“你要么高估我的恶劣,要么低估我的能耐,不愧是被冥王认定的人,自身寸寸长来取悦他人,自身偏又是最不可取悦。”明恩苦笑着,不错眼盯着她。
守玉今日自己挽了个高髻,插的仍是那个初见时就有的长木簪,黑里透绿,此外全无余饰,一身黛绿色衫裙,衬得肤如浓雪,她大约仗着自己生得好,少费心思打扮,挽发的手艺粗劣得可以,总有几缕发没拢上去,长长垂至腰侧,看得人心里发痒,少不得得忍耐些。
明恩握紧剑柄,“上回从冥界离去,你并没失了阴元,又是为了哪个男人?”
守玉蹙眉,这话听得她耳根发酸,“你为何总在意这些小处儿,你这性子和你这身份分明最看不上我,为何不肯放过我,同自己较劲便是你的修行之道不成?”
“没瞧出来,现在也会拿身份说事儿了。

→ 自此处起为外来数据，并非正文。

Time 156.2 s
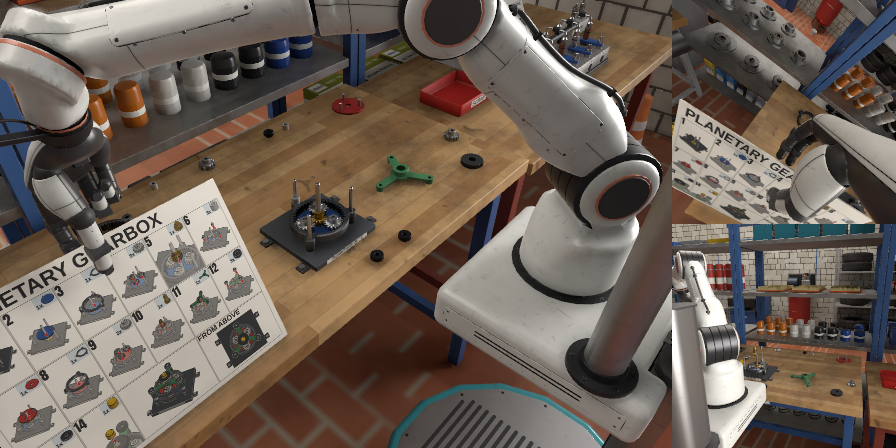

”
守玉觉得跟他继续掰扯能耽搁到天荒地老,接着赶路,至夜里月朗星稀,就在处大树底下歇了,明恩厚着脸过她身侧躺下,手往她腰上摸了两把就给条花藤捆了个严实。
“呀……你。”守玉惊呼出声,只觉得心间一阵撕扯难耐,脸色也白了几分。
“这什么东西?”明恩听她声音不对,当下也不敢擅动,就那么被捆翻在地,“你给我解了。”

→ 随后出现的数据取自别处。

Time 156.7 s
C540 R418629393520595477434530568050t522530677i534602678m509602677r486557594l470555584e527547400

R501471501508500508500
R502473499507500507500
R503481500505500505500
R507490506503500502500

守玉哼唧了两声,滚进他怀里,缩小了二人之间的距离,拉扯感减轻了不少,“这东西见不得日头,明早就解开了,你别闹我了。”
“你就不怕我憋出个好歹来?”明恩死乞白赖大半日才得这时温香软玉在怀,可不就顺杆子爬,得寸进尺么。
“地上又脏又凉的,我不要。”守玉一撇嘴,花藤多缠了两圈。